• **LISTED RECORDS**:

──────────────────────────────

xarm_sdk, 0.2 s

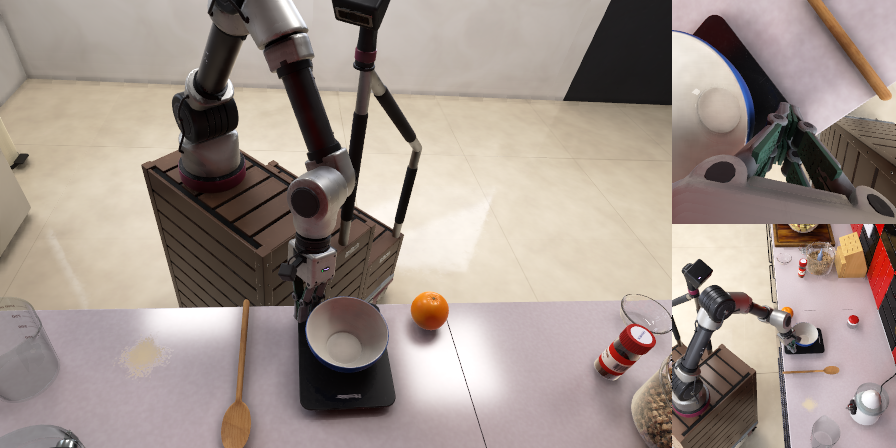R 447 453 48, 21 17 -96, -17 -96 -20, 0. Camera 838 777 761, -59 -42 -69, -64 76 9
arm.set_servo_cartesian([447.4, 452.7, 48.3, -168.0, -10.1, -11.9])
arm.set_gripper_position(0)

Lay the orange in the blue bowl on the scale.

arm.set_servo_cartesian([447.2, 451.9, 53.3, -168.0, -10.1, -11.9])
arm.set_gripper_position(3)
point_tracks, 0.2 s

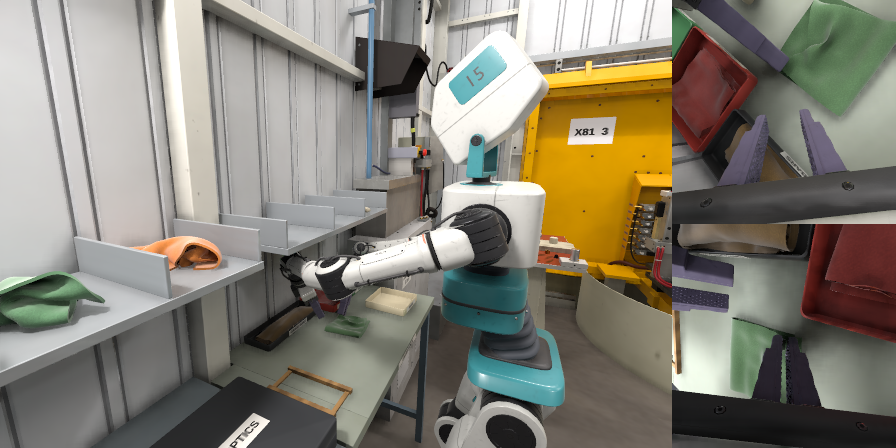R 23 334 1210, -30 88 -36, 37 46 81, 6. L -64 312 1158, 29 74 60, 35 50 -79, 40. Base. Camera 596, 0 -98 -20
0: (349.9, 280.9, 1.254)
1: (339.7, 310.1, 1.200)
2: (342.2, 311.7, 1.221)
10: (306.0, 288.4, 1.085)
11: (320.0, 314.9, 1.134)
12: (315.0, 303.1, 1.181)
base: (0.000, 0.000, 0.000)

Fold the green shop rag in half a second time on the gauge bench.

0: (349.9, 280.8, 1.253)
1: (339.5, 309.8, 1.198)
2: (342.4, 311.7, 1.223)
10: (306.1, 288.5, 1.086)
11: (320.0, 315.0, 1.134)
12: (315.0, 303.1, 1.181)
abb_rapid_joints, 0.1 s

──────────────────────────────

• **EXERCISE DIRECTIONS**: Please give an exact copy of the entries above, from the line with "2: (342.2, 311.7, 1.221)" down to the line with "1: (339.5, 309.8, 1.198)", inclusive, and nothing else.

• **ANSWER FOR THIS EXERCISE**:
2: (342.2, 311.7, 1.221)
10: (306.0, 288.4, 1.085)
11: (320.0, 314.9, 1.134)
12: (315.0, 303.1, 1.181)
base: (0.000, 0.000, 0.000)

Fold the green shop rag in half a second time on the gauge bench.

0: (349.9, 280.8, 1.253)
1: (339.5, 309.8, 1.198)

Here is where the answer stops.